A Very Heavy Agenda: Film Series On Neoconservatives Concludes With Look At Hillary Clinton


A Very Heavy Agenda Part 3: Maintaining the World Order from Robert Martin on Vimeo.

On Monday, the third and final installment of filmmaker Robbie Martin’s series, “A Very Heavy Agenda,” was released. The series documents the neoconservative movement in the United States—both its founders and current adherents.

Part 1: “A Catalyzing Event,” details how Paul Wolfowitz, Bill Kristol, Robert Kagan and others shaped the policy response to the 9/11 attacks, utilizing a playbook written by The Project For A New American Century (PNAC) well-before the attacks .

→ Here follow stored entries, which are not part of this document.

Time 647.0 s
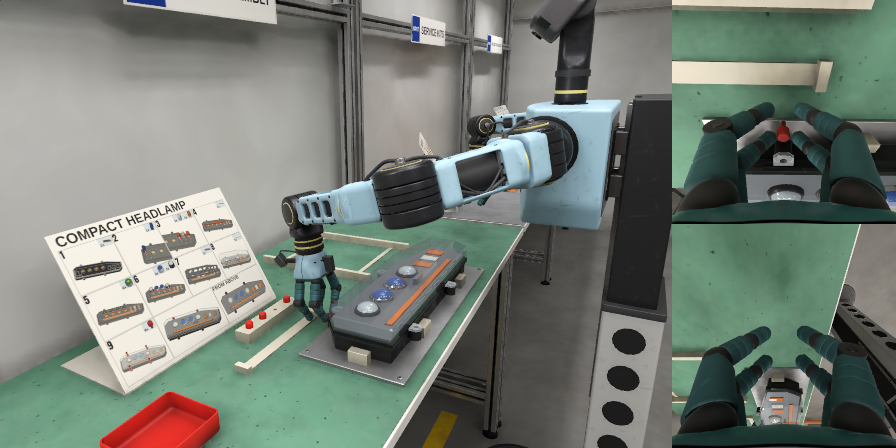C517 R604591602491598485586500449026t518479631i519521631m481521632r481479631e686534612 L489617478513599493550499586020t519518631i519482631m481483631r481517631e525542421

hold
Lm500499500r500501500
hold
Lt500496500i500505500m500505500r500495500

Part 2: “How We Learned to Stop Worrying and Love The New Neocons,” picks up at the end of the Bush presidency, when the neoconservatives largely discredited by the Iraq War re-brand themselves and sought to resurrect past Reaganite glory by instigating conflict with Russia. PNAC is re-branded as The Foreign Policy Initiative (FPI), which pursues the same agenda with new lines of attack and operatives, who make up for their lack of intellectual rigor with a savvier understanding of media manipulation.

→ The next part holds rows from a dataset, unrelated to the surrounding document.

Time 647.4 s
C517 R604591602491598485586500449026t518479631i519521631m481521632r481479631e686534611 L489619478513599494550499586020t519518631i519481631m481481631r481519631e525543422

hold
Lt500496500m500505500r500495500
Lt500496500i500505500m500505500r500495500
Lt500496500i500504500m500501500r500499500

The newly released Part 3: “Maintaining the World Order,” shows how the smarter neocons were able to escape accountability for engineering the Iraq War and slither their way back into positions of power. Martin specifically focuses on the Kagan family, a neocon powerhouse that includes Donald Kagan, a professor of history and classics at Yale; Fredrick Kagan, a military scholar at the American Enterprise Institute; Fred’s wife, Kimberly Kagan, a military historian who heads the Institute for the Study of War; Robert Kagan, a fellow at the Brookings Institution and co-founder of the Project for a New American Century, and Robert’s wife, Victoria Nuland, the current Assistant Secretary of State for European and Eurasian Affairs.

Robert Kagan gets particular attention as a former propaganda officer for the US government in the 1980s, tasked with helping support the US intervention in Nicaragua. Kagan would receive part of the illegal Iran-Contra cash to further those efforts and would go on, with many other veterans of the Iran-Contra operation, to become a fixture in DC. Kagan continued to talk up foreign threats and the need for a more aggressive foreign policy as an advisor to Senator John McCain, former Governor Mitt Romney, President Barack Obama, and former Secretary of State Hillary Clinton.

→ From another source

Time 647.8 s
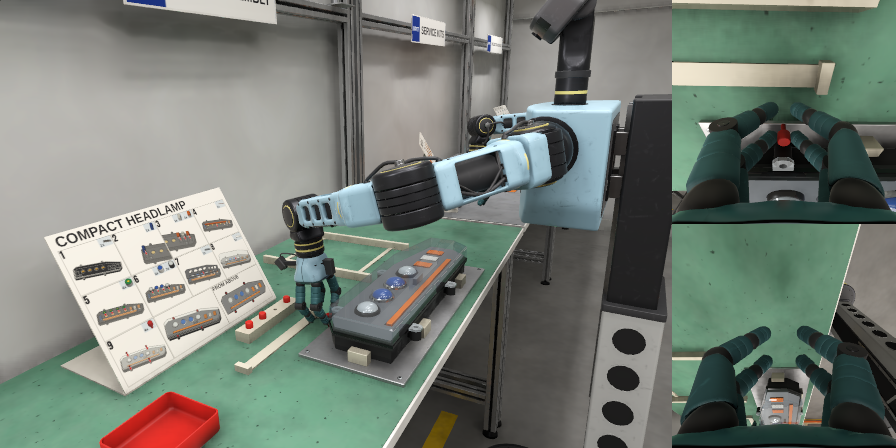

While the film is well-worth watching for the extensive detailing of the history of the neocons alone, the exposure of the connections between Hillary Clinton and the neocons is perhaps the most pertinent aspect. Robert Kagan has not only formally endorsed Clinton; he has been serving as her advisor for years. Clinton even appointed Kagan to her foreign policy advisory board when she became secretary of state.

Former Secretary Clinton’s connections to the neoconservatives have been brought back into focus in recent days, when Kagan and Clinton’s likely choice for secretary of defense, Michèle Flournoy, released a policy paper that echoed the infamous report by PNAC, called “Rebuilding America’s Defense,” which influenced the Bush Administration’s decision to invade Iraq in 2003.

One of the best ways to understand the likely foreign policy of a Hillary Clinton presidency is to watch A Very Heavy Agenda Part 3 and see what those advising her believe and why.